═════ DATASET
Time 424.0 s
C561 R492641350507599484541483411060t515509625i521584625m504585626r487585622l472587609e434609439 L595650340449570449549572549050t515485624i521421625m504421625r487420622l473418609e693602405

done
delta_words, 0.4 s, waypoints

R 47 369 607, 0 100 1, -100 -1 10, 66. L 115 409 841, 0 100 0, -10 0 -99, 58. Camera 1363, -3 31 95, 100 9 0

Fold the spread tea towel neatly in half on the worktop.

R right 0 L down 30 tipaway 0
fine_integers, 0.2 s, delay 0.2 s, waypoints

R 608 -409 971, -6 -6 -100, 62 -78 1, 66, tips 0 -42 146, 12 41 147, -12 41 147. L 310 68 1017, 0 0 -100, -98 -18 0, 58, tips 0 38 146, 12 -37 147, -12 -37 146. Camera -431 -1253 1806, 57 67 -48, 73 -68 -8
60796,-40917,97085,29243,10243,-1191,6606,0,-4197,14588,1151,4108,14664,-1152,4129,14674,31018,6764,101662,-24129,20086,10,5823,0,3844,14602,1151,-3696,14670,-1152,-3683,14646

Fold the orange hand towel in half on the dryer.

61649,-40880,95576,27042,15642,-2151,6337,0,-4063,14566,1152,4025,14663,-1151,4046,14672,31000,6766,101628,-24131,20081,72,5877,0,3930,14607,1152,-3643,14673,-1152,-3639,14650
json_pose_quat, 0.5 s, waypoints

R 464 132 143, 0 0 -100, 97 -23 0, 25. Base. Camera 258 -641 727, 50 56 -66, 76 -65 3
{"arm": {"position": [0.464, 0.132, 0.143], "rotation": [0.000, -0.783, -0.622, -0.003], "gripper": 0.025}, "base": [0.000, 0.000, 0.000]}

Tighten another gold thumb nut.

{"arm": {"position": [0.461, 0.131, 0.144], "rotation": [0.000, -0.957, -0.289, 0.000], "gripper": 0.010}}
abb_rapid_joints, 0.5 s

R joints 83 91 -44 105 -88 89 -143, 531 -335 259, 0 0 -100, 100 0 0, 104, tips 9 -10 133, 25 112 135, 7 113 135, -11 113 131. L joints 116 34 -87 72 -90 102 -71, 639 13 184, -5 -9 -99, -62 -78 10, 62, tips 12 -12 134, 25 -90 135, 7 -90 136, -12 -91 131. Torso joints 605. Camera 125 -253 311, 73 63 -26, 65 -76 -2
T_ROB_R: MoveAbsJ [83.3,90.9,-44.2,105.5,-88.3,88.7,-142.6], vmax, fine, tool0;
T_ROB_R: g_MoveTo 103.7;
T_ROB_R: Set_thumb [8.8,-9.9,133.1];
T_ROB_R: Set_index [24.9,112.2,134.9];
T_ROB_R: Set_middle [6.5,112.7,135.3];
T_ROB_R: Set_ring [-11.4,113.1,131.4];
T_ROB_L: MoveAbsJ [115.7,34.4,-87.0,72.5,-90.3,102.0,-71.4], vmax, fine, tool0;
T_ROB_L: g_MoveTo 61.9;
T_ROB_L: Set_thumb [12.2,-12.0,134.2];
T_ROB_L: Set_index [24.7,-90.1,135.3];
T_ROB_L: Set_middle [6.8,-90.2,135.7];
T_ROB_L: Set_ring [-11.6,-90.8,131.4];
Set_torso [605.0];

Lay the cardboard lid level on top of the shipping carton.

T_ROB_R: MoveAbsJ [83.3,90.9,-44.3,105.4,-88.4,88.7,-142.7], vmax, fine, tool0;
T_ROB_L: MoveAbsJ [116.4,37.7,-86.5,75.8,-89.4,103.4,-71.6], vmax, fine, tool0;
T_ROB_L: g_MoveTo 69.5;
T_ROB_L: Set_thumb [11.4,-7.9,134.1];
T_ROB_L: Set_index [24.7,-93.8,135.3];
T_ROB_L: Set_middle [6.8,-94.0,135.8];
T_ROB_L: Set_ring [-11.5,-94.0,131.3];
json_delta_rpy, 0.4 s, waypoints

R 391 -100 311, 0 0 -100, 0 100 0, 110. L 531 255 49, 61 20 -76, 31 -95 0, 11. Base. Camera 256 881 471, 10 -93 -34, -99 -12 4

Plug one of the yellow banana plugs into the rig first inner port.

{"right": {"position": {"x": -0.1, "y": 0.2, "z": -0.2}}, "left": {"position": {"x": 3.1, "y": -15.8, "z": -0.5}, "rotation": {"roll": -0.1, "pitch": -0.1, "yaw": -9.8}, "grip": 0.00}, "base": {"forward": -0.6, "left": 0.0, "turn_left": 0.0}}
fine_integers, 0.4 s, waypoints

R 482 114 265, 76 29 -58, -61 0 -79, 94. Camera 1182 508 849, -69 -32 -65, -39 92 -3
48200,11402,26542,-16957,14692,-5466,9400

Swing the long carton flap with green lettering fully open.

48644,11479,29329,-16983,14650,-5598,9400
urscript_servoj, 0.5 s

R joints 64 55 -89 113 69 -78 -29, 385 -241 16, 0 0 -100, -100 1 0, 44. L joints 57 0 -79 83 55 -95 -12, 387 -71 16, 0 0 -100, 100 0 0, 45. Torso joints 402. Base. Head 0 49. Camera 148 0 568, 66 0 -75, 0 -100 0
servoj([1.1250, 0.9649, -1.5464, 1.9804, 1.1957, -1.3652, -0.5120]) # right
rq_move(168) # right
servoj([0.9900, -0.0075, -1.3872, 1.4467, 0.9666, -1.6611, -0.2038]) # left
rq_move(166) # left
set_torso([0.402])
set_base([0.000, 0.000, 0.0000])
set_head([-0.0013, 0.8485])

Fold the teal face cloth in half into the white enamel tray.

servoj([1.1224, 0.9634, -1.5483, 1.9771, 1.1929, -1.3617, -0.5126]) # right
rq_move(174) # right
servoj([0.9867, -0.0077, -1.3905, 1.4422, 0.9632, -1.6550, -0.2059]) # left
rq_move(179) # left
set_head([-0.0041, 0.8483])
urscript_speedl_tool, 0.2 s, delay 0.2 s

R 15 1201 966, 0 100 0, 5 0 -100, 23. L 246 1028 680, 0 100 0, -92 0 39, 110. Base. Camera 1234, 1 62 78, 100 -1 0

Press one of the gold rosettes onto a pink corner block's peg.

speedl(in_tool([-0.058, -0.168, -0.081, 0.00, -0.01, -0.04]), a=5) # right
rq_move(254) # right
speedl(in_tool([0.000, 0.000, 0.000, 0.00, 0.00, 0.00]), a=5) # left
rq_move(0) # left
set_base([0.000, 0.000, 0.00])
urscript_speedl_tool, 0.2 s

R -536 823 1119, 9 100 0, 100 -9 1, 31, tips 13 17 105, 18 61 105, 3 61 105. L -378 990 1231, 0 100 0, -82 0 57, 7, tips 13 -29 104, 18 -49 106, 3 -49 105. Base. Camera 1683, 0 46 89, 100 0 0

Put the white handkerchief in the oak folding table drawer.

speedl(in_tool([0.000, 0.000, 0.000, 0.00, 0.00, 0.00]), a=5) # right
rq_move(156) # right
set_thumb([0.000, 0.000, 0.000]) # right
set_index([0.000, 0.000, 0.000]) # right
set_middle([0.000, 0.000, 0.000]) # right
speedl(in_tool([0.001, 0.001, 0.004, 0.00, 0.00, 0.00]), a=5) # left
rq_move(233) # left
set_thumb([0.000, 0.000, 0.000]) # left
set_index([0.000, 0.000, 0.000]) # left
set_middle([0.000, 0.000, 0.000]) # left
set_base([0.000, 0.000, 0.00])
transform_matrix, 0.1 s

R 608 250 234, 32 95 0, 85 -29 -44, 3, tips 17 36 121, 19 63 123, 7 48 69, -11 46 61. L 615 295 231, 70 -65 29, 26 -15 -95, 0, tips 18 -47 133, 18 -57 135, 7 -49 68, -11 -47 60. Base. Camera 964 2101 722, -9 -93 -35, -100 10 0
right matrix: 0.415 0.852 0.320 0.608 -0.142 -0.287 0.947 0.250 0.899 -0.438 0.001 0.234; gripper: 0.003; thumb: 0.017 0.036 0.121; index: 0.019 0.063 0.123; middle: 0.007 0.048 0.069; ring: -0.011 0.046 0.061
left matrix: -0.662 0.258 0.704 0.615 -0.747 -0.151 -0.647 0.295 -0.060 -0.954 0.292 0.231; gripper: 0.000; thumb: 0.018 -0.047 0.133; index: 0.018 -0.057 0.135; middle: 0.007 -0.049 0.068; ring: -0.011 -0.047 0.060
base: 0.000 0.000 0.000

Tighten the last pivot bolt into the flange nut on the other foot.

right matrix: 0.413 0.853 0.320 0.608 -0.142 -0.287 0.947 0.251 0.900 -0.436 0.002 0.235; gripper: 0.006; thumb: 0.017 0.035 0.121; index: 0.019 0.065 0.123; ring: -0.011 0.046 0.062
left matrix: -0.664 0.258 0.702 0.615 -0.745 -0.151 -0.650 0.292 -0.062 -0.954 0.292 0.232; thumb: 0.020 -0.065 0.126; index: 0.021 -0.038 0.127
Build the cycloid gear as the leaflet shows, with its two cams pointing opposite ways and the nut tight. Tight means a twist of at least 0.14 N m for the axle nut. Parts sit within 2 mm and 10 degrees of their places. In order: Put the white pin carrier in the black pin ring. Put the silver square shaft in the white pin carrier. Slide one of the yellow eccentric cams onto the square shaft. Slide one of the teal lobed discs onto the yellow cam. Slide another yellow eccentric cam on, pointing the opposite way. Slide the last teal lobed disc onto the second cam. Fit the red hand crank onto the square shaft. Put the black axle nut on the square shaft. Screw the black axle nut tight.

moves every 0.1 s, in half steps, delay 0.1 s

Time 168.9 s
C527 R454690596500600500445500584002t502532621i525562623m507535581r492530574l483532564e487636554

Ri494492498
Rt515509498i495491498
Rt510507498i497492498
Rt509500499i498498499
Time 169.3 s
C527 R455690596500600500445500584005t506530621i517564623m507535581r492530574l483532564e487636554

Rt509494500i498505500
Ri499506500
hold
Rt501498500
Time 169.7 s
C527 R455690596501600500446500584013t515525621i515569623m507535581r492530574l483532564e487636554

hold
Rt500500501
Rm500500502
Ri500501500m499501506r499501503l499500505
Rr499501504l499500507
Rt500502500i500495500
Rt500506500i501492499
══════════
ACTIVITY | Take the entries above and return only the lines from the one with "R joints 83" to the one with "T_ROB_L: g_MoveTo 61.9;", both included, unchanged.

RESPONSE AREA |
R joints 83 91 -44 105 -88 89 -143, 531 -335 259, 0 0 -100, 100 0 0, 104, tips 9 -10 133, 25 112 135, 7 113 135, -11 113 131. L joints 116 34 -87 72 -90 102 -71, 639 13 184, -5 -9 -99, -62 -78 10, 62, tips 12 -12 134, 25 -90 135, 7 -90 136, -12 -91 131. Torso joints 605. Camera 125 -253 311, 73 63 -26, 65 -76 -2
T_ROB_R: MoveAbsJ [83.3,90.9,-44.2,105.5,-88.3,88.7,-142.6], vmax, fine, tool0;
T_ROB_R: g_MoveTo 103.7;
T_ROB_R: Set_thumb [8.8,-9.9,133.1];
T_ROB_R: Set_index [24.9,112.2,134.9];
T_ROB_R: Set_middle [6.5,112.7,135.3];
T_ROB_R: Set_ring [-11.4,113.1,131.4];
T_ROB_L: MoveAbsJ [115.7,34.4,-87.0,72.5,-90.3,102.0,-71.4], vmax, fine, tool0;
T_ROB_L: g_MoveTo 61.9;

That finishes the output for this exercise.